Let me explain two points. First of all, it doesnt claim that only those individuals who best adapt will
survive, it is reproduction that counts. Second, individuals who adapt better to current environment
have better chances - as long as current environment stays the same.
Given my medical background and business experience, mere observation says that social and biological
systems which share common behavioral and evolutionary patterns are not exceptions. Thus I believe we
can approach patterns of social structures - like communities, companies, or teams - in this way: they are
complex adaptive systems.
Having individuals better adapted to the current environment increases the chances of the survival of a
species. Yet there is another component necessary to increase probability of long term survival: adaptive
capacity. Adaptive capacity is the ability of the species to adapt the changing environment as opposed
to adapting the current environment, as in the survival of fittest case. And, in evolutionary terms,
adaptive capacity requires having enough variety in the genetic pool. Example -if a sudden dramatic
change occurs in the environment, the genetic pool may come up with individuals who can withstand or
adapt to these new conditions, thus guaranteeing the survival of the species. We see that in many plant
species which can withstand a wide range of climactic changes. For a more recent example I can point at
the century old publishing companies that could not adapt to the transformation to digital media and
internet distribution as they their bread taken away by new comers in less than two decades.
Thriving species which adapted perfectly to the current environment may have lesser chances of thriving
or even survival in the case of a sudden change in the environment. Why? Because they dont have
enough adaptive capacity in their genetic pool (remember they are perfectly adapted). Other species
which have good enough adaptation may have a better chance if they have more variety.
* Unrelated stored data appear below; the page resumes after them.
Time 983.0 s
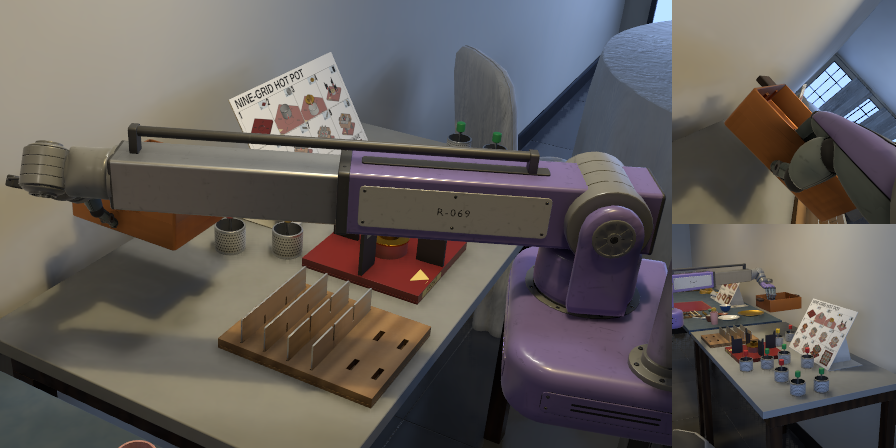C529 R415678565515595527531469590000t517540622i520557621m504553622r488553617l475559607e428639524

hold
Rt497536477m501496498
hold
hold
Perfect or
too well adaptation may be a detriment if and when the conditions change in a relatively short time.
Companies and teams have similar patterns as they are social structures. Teams that may be thriving
under certain environmental conditions may fail if these conditions change abruptly (for example in a
global crisis). I remember many leadership trainings I attended which involved responding to sudden and
unannounced changes in the rules. Only teams or companies that have enough adaptive capacity can
successfully weather these changes.
Adaptive capacity for a social structure is provided by a diverse pool of members. By diversity here I
mean in all aspects, skills, profiles (such as thinkers, action oriented people), backgrounds, you name it.
The hiring practices I have observed I would like to make a distinction between hiring policies and
hiring practices here, as the first one is the intent the later one is the actual pattern mostly involved
interviews by peers or similar, produced tendencies to hire candidates that fit: fit the descriptions (i.e.
current problems/conditions) and fit the team (low genetic variance). The new hire may start producing
results quickly (as resources are limited) but it lowers the adaptive capacity thus the teams ability to
adapt changing conditions.
That might be the reason why those companies I observed did frequent reorganizations to overcome this
issue, consciously or not. However this remedy has its own unfavorable effects, like using chemotherapy
on a cancer patient.
Apart from hiring, performance management practices (again emphasis on practices not policies) further
favor fittest members, thus promotion paths, and leadership benches filling with look-alikes.
Increasing the adaptive capacity of your team, company, or community is first a leadership issue. The
direction, policies, mechanisms, platforms should be in place to foster the genetic variety. More
importantly leadership in practice should live by it.
Finally, adaptive capacity of a social structure is a cultural issue. Practices come from the culture, as
opposed to policies (espoused theory vs. theory in practice). So the culture has to be consciously led
towards practices that would foster variety. True leaders seek not uniformity or unanimity.